Un refus de rester hypocrite
Emmanuelle Rienda revient de loin. En France, en parallèle de son travail (alimentaire) chez Pierre et Vacances, elle vendait du vintage sur Ebay, puis s’amusait à détecter et répertorier les créateurs français émergents sur son site God Bless America. Après avoir tout quitté pour suivre son mari américain à Los Angeles, cette passionnée de mode poursuit sa démarche et crée un showroom rassemblant les designers français, French Lab (installé au California Market Center), qu’elle dirigera de 2008 à 2016. “Je proposais des marques de luxe françaises qui font du “made in China” et ne respectent pas forcément les conditions de travail.”
Outre cet aspect qui l’écoeure, cette végétarienne, amoureuse des animaux et intriguée par le veganisme, s’intéresse au “spécisme”. “Pourquoi considérer que les chiens et chats sont des animaux domestiques et à côté de ça, manger les vaches ?”, interroge-t-elle. Son éthique prend alors le dessus: “aucune marque que je représentais n’était prête à trouver des alternatives à la laine, soie ou au cuir. J’ai décidé de fermer le showroom car je me sentais hypocrite.”
Elle débute alors deux années de recherche sur l’exploitation animale, allant jusqu’à visiter des abattoirs. Et s’engage auprès d’associations de défense des animaux, telles que Direct Action Everywhere et Peta. S’en suivent des déconvenues, les mouvements refusant de s’intéresser à la mode et ayant un discours très agressif. Sans appui, mais animée par ses convictions, elle va alors dénicher à travers le monde des designers avant-gardistes dans leur démarche créative (comprenez responsable pour la planète et vegan) afin de rassembler une communauté.

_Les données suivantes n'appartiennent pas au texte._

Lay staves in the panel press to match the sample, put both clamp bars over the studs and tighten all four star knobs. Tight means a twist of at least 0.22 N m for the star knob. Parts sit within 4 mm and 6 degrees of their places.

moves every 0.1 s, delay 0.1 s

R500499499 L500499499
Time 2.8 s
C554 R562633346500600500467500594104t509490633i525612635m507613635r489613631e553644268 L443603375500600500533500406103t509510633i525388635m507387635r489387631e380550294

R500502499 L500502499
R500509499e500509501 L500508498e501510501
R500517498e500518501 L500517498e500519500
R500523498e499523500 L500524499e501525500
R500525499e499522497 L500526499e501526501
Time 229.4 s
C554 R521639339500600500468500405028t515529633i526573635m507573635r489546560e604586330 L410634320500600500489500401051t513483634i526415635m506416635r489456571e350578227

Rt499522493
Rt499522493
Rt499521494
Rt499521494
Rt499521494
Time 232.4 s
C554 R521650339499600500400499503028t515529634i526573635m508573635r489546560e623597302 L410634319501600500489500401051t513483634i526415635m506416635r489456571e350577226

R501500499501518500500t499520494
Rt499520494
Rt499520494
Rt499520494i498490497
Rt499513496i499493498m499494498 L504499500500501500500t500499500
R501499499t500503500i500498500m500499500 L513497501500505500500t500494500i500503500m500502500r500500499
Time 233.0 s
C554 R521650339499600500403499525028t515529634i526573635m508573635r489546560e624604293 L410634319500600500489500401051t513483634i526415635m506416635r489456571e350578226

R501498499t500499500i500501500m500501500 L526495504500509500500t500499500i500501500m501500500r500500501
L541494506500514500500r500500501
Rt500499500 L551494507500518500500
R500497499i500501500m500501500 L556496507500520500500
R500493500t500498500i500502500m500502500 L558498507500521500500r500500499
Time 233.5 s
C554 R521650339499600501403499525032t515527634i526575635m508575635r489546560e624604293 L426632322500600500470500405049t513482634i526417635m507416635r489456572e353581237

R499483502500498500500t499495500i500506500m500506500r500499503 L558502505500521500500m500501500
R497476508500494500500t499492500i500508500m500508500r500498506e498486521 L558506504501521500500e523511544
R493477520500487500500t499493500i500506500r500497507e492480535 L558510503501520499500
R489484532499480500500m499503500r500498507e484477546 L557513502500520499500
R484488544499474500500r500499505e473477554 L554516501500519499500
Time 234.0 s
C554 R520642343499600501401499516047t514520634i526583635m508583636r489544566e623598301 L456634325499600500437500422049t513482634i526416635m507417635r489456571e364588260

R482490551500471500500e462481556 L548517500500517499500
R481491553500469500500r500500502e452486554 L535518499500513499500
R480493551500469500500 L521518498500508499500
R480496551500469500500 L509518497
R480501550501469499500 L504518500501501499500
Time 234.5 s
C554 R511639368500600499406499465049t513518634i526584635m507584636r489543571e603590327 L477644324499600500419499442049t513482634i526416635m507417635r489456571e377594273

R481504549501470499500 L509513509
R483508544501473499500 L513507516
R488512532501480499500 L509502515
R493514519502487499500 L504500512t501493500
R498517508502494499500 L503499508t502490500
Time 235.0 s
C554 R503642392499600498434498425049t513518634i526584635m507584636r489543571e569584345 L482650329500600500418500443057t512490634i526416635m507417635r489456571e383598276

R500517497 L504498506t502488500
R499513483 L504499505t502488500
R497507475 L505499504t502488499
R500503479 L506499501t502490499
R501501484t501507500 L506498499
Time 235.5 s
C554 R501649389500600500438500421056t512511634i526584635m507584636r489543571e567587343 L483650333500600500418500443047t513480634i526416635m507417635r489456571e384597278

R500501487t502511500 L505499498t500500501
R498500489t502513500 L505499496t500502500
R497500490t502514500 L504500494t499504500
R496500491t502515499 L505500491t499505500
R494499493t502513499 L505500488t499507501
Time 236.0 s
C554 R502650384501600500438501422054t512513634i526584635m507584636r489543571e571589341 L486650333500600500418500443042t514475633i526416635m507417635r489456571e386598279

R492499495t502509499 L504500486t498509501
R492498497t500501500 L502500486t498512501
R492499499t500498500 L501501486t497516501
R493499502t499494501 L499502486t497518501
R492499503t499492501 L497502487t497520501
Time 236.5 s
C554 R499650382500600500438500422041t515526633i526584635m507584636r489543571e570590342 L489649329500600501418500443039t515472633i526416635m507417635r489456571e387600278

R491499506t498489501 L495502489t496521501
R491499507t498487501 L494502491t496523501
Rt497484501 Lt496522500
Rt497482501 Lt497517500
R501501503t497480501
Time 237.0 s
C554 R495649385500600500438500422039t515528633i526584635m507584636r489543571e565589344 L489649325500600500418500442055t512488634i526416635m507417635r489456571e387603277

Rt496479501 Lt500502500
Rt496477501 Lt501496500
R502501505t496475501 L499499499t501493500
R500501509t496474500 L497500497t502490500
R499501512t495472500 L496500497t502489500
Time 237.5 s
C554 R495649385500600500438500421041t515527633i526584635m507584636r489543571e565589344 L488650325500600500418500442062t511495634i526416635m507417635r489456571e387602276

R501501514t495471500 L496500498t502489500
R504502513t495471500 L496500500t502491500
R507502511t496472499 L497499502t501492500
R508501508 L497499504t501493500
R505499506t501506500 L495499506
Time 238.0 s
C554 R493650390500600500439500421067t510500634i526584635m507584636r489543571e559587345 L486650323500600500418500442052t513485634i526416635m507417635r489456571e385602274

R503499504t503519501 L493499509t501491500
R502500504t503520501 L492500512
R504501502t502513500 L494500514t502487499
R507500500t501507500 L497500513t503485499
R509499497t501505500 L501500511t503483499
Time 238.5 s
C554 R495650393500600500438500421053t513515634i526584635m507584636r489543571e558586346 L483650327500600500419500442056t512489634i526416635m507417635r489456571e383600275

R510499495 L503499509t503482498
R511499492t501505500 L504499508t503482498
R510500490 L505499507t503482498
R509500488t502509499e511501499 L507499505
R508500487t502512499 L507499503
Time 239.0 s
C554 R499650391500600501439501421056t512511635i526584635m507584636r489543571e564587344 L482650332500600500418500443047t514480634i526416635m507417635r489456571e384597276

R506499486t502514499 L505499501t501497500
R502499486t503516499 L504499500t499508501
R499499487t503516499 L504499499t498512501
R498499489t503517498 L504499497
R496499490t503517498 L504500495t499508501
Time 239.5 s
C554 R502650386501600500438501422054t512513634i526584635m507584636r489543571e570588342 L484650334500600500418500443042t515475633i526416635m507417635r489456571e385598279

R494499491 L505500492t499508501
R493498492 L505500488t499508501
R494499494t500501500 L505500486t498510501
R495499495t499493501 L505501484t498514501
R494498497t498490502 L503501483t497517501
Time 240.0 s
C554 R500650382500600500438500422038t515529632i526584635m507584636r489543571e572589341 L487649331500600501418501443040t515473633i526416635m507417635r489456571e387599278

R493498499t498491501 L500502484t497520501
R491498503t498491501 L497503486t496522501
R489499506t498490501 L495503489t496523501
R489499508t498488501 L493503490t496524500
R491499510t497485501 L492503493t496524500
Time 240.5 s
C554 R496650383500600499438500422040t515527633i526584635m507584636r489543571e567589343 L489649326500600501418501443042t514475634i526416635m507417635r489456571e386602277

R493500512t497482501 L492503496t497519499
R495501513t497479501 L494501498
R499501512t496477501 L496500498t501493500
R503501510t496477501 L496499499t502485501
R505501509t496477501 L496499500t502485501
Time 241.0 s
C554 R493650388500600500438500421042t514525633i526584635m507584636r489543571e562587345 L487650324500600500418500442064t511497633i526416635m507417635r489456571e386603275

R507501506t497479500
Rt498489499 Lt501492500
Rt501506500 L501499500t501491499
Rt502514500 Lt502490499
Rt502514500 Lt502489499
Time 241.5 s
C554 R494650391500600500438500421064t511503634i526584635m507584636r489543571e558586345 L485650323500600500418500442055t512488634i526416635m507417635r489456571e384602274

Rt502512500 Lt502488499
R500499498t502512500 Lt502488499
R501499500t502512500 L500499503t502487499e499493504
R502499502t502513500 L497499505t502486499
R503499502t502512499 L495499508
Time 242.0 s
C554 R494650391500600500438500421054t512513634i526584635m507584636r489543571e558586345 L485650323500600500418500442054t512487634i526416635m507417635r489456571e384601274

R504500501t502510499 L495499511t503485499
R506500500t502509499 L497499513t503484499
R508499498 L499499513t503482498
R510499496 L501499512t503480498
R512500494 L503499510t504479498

Une levée de fonds pour s’exporter
Son objectif est alors de révolutionner la base de l’industrie : la conception. Emmanuelle Rienda interpelle L.A Textile (où sont vendues les matières premières) pour accéder à “la source du problème“, proposer des alternatives. Elle met alors le pied à l’étrier en co-organisant une conférence sur la mode vegan en 2018, à laquelle va participer “via Facetime” Kanye West (entre autres). L’artiste va d’ailleurs flasher sur un blouson en matière recyclée et l’acheter.
Seule et sans budget, elle lance la Vegan Fashion Week en 2019 et le Vegan Fashion World, un marché destiné aux professionnels où elle présente de la mode, de la beauté et de la gastronomie vegan. Ainsi elle aspire à “éduquer l’industrie, mais aussi les consommateurs”. “Le mot vegan fait peur, j’essaie de battre les clichés, de montrer que le vegan va de paire avec la compassion, la créativité et l’inclusif”, raconte celle qui fait autant la communication que la direction artistique.
“Los Angeles faisait sens pour monter ces projets, car il n’y a pas de compétition et qu’il y a un climat politique clément avec les lois pour protéger les animaux. Je veux en faire une destination mode éthique mondiale.”
Privée temporairement d’événements, elle ne s’apitoie pas sur son sort et prépare une levée de fonds. “Je veux développer la Vegan Fashion Week à l’international, que ce soit à Paris ou Milan, jusqu’à ce que ça devienne la norme. Mais aussi dupliquer le concept de la Vegan Fashion Library dans d’autres villes.” Pour l’instant, ce sont les designers qui financent le projet.
Sans compter que des investisseurs lui permettraient d’embaucher. Emmanuelle Rienda pourrait alors poursuivre sa mission et proposer du “consulting” aux marques de “fast fashion” qui sont intéressées par les alternatives qu’elle propose. “Post-pandémie, on n’aura plus le choix, nos problèmes viennent de l’exploitation animale, il faut changer nos habitudes”, argue-t-elle. Pour interpeller de manière globale, la Française va notamment monter une troisième édition de la Vegan Fashion Week virtuelle en octobre.